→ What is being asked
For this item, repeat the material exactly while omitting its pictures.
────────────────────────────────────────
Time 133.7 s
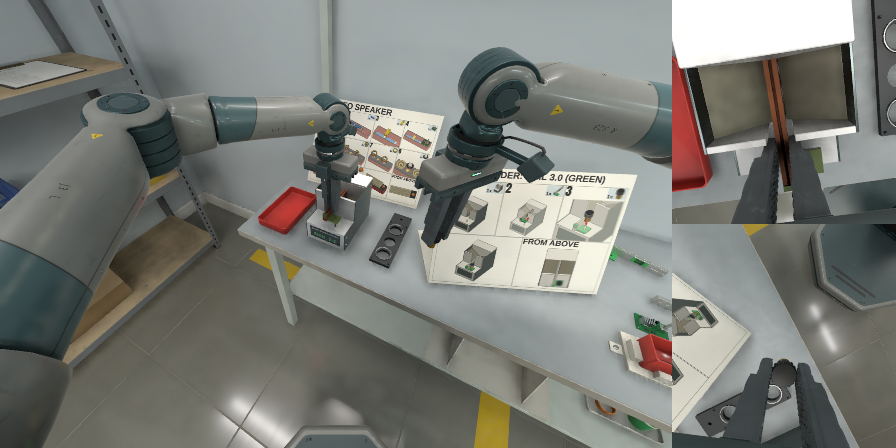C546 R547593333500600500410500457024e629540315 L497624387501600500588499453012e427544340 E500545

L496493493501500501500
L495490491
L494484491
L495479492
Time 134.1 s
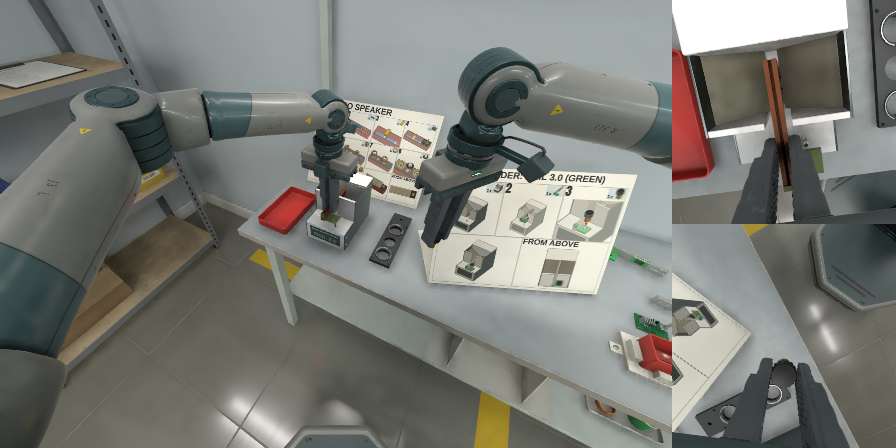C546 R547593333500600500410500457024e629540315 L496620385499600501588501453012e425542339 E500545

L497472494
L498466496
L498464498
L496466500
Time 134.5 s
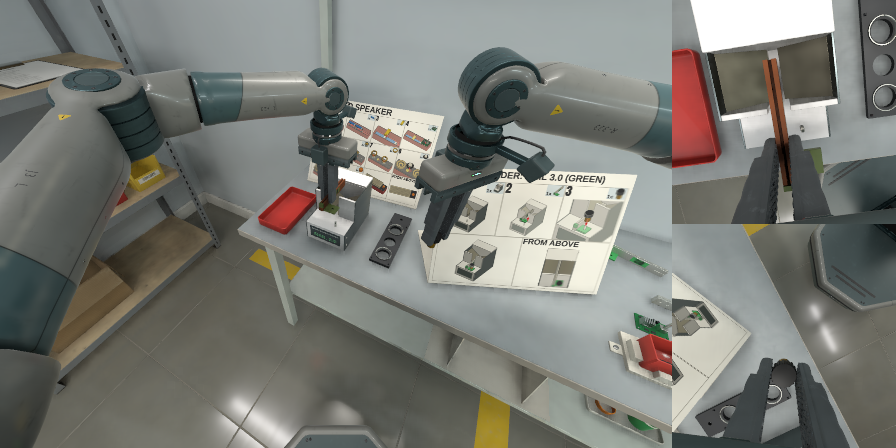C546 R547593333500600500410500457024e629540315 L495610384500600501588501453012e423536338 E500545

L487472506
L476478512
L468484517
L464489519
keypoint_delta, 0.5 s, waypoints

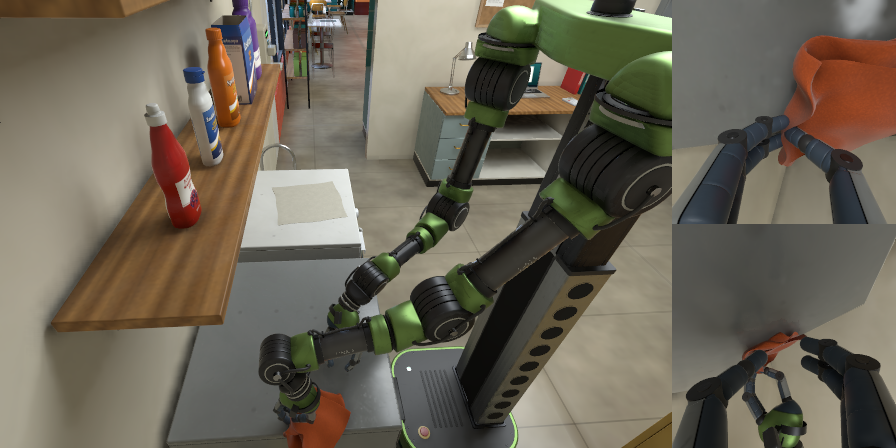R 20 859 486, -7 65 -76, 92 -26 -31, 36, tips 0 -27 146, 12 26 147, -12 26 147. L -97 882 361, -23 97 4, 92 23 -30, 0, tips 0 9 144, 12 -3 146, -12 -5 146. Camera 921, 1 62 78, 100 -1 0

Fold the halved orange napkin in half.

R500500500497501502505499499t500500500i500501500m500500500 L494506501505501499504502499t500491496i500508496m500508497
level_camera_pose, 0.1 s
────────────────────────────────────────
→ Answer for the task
Time 133.7 s
C546 R547593333500600500410500457024e629540315 L497624387501600500588499453012e427544340 E500545

L496493493501500501500
L495490491
L494484491
L495479492
Time 134.1 s
C546 R547593333500600500410500457024e629540315 L496620385499600501588501453012e425542339 E500545

L497472494
L498466496
L498464498
L496466500
Time 134.5 s
C546 R547593333500600500410500457024e629540315 L495610384500600501588501453012e423536338 E500545

L487472506
L476478512
L468484517
L464489519
keypoint_delta, 0.5 s, waypoints

R 20 859 486, -7 65 -76, 92 -26 -31, 36, tips 0 -27 146, 12 26 147, -12 26 147. L -97 882 361, -23 97 4, 92 23 -30, 0, tips 0 9 144, 12 -3 146, -12 -5 146. Camera 921, 1 62 78, 100 -1 0

Fold the halved orange napkin in half.

R500500500497501502505499499t500500500i500501500m500500500 L494506501505501499504502499t500491496i500508496m500508497
level_camera_pose, 0.1 s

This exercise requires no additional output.